One of the newest ranking sites is Rotten Tomatoes which has their own system as well as an AudienceScore which we will also explore.
summary(cinema_new$Tomato)
## Min. 1st Qu. Median Mean 3rd Qu. Max.
## 66.00 72.25 83.50 81.33 91.75 92.00
cinema_new %>% arrange(desc(Tomato)) %>% select(MovieTitle,Tomato)
## # A tibble: 6 x 2
## MovieTitle Tomato
## <chr> <int>
## 1 Wonder Woman 92
## 2 Spider-Man Homecoming 92
## 3 Star Wars 91
## 4 Jumanji: Welcome to the Jungle 76
## 5 Beauty and the Beast 71
## 6 The Fate of the Furious 66
barplot (cinema_new$Tomato, main = "Rotten Tomatoes Rankings of 2017 Films",xlab="Movie Titles", ylab="Rotten Tomatoes Rating", col= c("lightcyan","mistyrose","beige","yellow","red","green"), names.arg=c("Star","Jumanji","Beauty","Wonder","Spider-Man","Furious"))
With a narrow lead Wonder Woman and Spider-Man got the edge over Star Wars while it seems the Fast & Furious movies need to pump the brakes on new films.
summary(cinema_new$AudienceScore)
## Min. 1st Qu. Median Mean 3rd Qu.

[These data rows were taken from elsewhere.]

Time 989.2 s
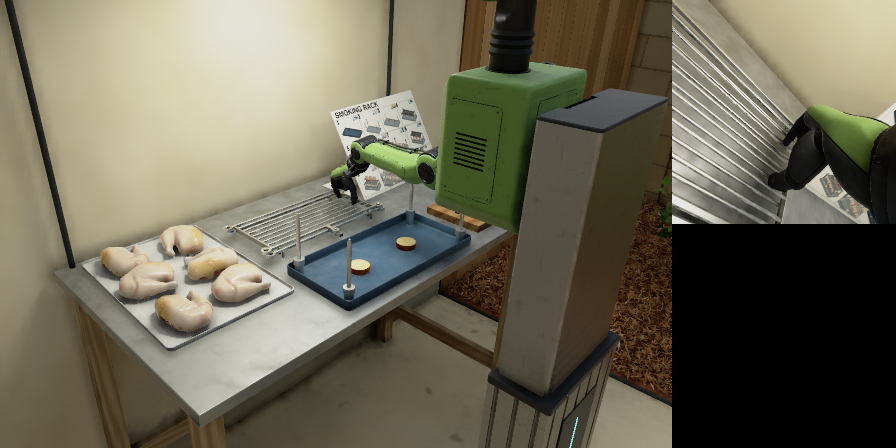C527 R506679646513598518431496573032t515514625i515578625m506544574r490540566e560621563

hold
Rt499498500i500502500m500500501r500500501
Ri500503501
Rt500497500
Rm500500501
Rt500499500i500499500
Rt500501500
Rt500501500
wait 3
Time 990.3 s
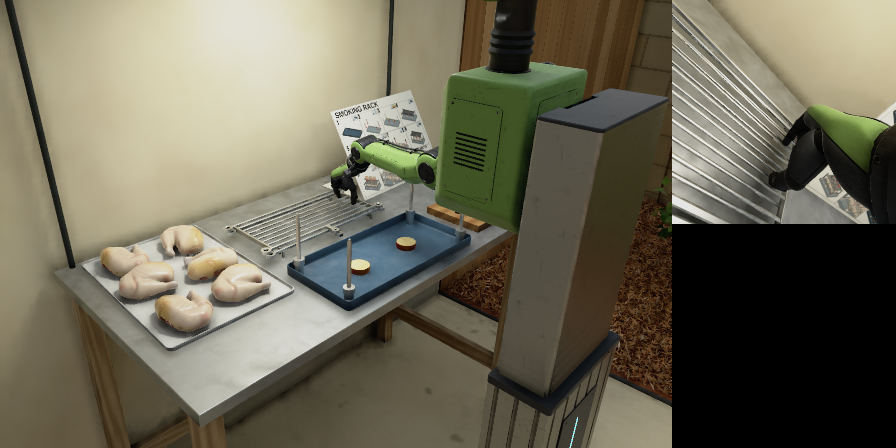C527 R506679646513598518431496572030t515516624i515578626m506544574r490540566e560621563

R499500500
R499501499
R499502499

Max.
## 48.00 75.00 84.50 77.83 88.00 89.00
cinema_new %>% arrange (desc(AudienceScore)) %>% select(MovieTitle,AudienceScore)
## # A tibble: 6 x 2
## MovieTitle AudienceScore
## <chr> <int>
## 1 Jumanji: Welcome to the Jungle 89
## 2 Wonder Woman 88
## 3 Spider-Man Homecoming 88
## 4 Beauty and the Beast 81
## 5 The Fate of the Furious 73
## 6 Star Wars 48
barplot (cinema_new$AudienceScore, main = "Audience Score (Rotten Tomatoes) of 2017 Films",xlab="Movie Titles", ylab="Audience Score Rating", col= c("lightcyan","mistyrose","beige","yellow","red","green"), names.arg=c("Star","Jumanji","Beauty","Wonder","Spider-Man","Furious"))

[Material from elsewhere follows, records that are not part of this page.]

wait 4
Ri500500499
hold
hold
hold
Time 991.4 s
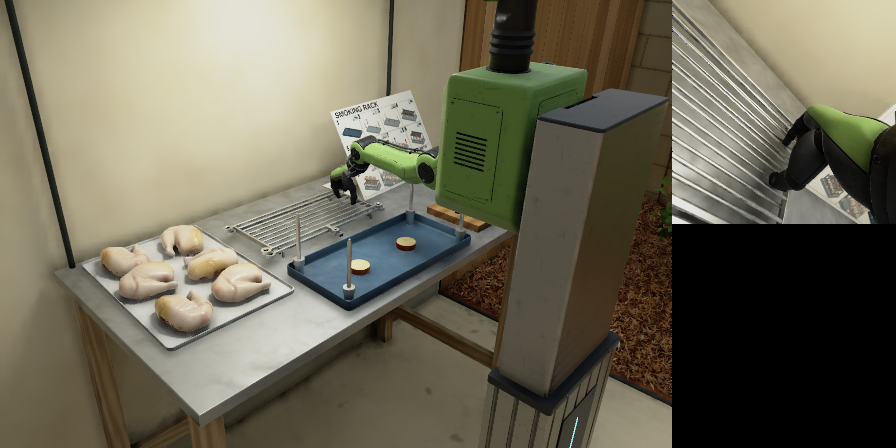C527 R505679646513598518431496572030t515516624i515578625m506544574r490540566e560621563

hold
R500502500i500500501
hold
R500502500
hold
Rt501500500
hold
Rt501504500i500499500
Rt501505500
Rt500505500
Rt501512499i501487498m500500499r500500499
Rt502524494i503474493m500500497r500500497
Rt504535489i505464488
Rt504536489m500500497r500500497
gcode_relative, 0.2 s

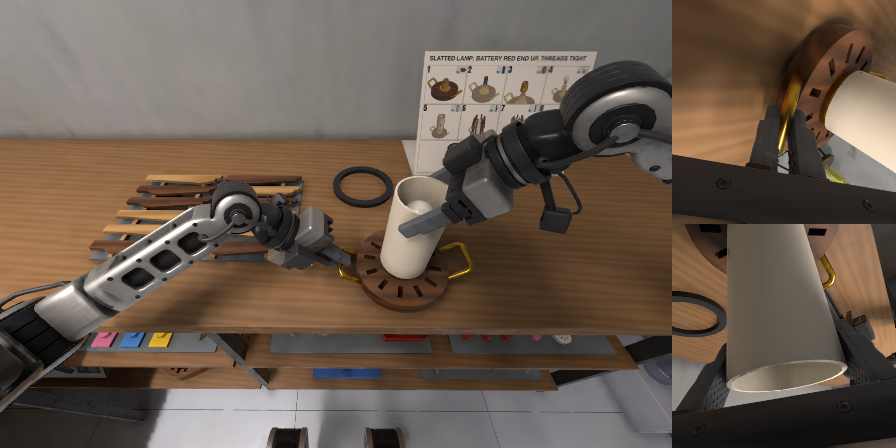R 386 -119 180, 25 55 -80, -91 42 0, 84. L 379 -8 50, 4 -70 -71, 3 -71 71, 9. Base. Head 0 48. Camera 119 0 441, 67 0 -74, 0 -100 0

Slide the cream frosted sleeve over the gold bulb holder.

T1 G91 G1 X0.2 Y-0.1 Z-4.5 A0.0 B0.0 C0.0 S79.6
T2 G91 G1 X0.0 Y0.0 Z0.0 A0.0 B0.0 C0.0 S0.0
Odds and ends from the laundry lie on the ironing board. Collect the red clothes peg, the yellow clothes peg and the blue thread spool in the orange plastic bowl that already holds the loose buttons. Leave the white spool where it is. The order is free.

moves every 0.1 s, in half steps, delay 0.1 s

Here we see the audience ratings, and they were not pleased with Star Wars but welcomed Jumanji, Wonder Woman, and Spider-Man
Based on the data we had to work with its clear there are endless possibilities if granted access to a full database where one could explore movie genres, movie releases by year, or delve deeper in directors and distribuors.